咳咳咳~~長青咳出一灘鮮血,空氣中甜腥味擴散,劇烈的咳嗽聲猛地一頓,沉默半刻的長青終於說出話來:“我真不知你哪裏來的自信,當真以為,你贏了?你也就是捉到我贏了一籌,反觀妖族之計,可謂是敗的一塌糊塗,甚至有可能你那一二妖尊已然被天道斬殺了也說不定。”
聽聞長青終於說了話,妖師原以為是求饒,沒想到還是譏諷。
“嗬嗬,我截道獸一族智慧豈是你可以想象,一個人族小兒,又豈能懂得我族之謀劃,又怎會沒有後手…我可是在北……!”原本想要顯擺一番的截道獸猛然頓住,那張極為醜陋的獸臉之上浮現一抹人性化的不屑。
“死到臨頭了,還妄想套取我的計謀,淳清桐不得不說,你與你哥一般,膽子不是一般的大,隻可惜落到了我的手裏,你會死的,不過不如你哥死的壯烈,亦不如你哥那般享有盛世威名。倒是我,能夠虐殺你們兄弟二人之一,已經算是命運給予的天大賞賜了!”
獰笑著,妖師拖著長青的大腿,走向一處還算完好的宮殿內,隻是宮殿內非是陳設家具床榻,而是諸般的刑具,看來妖師為了這一日早有準備。

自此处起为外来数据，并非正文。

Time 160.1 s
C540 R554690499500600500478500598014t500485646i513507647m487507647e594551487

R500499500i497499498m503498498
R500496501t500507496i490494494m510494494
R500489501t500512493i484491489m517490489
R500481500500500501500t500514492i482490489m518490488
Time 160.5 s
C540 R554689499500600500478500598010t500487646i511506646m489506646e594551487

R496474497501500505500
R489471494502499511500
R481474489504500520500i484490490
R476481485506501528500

待兩人消失在殿內,剛才長青停靠的石碓之上,滾落下一個不起眼的小小石塊。
痛呼聲交織著狂笑不斷響起,時間也在這一點一滴中流逝。
半日後,一株金色珊瑚之上,像是掉色了般,一條拇指寬,且細長的‘金水’自珊瑚上‘流淌’而下,向著妖陣邊界爬去。
若是平常,以妖師的謹慎,怎會發現不了這麽一條金水,可惜,如今的妖師已然被心中的暴虐所吞噬,仇敵就在眼前引頸受戮,淨想著如何在讓長青在他的手段中享受著極致的摧殘,又豈會分心關注其他。
一天…
七日……
十五日……
眨眼間一月之餘悄然過去,那處宮殿之內,地麵、牆壁,甚至頭頂的平棊,早已被血汙所浸染,不,應該說,是一幅畫,用血水與骨頭描繪的一幅宛若煉獄的畫卷。

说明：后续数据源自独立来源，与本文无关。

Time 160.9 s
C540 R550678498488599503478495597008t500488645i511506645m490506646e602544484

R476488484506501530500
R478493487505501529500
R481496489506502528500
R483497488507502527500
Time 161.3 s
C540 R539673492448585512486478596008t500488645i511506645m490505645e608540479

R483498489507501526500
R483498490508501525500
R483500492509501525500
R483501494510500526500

這些日,與其說習慣了疼痛,倒不如說對於疼痛已然麻木,此刻的他被掛在牆壁之上,渾身上下隻剩下了頭顱。
內髒、骨頭,經絡,盡數被妖師摘去,此刻的妖師,正用著長青的鮮血,用著長青的肋骨為宮殿之中的畫卷描繪著最後一道色彩。
畫卷中漫天的血雲籠罩下,一個截道獸站在萬千骷髏之上,手指著地圖,一番指點江山的豪邁,遠處的背景被與天際連成一片的血霧所遮蓋,依稀可以看得出血霧內數萬人影隱現。
老夫子的手段當真神異,竟然護住了他的精神力,身軀之上的疼痛相對削弱了大部分,倒也不算是難熬。
而今僅剩一個頭顱,他的精神力卻進入了一種玄之又玄的境界,精神力隨著血肉被截道獸當做顏料繪於牆上,讓長青隱隱有一種成了宮殿之靈的既視感。
幾日間,他的身軀被妖師用秘藥複生了無數次,又被截道獸拆了無數次,對方耗費無數的寶物竟隻是為了虐待自己,長青也不由暗歎,書上說的沒錯,身為孽獸,暴虐與屠殺便是天性,以此為樂,活該被針對。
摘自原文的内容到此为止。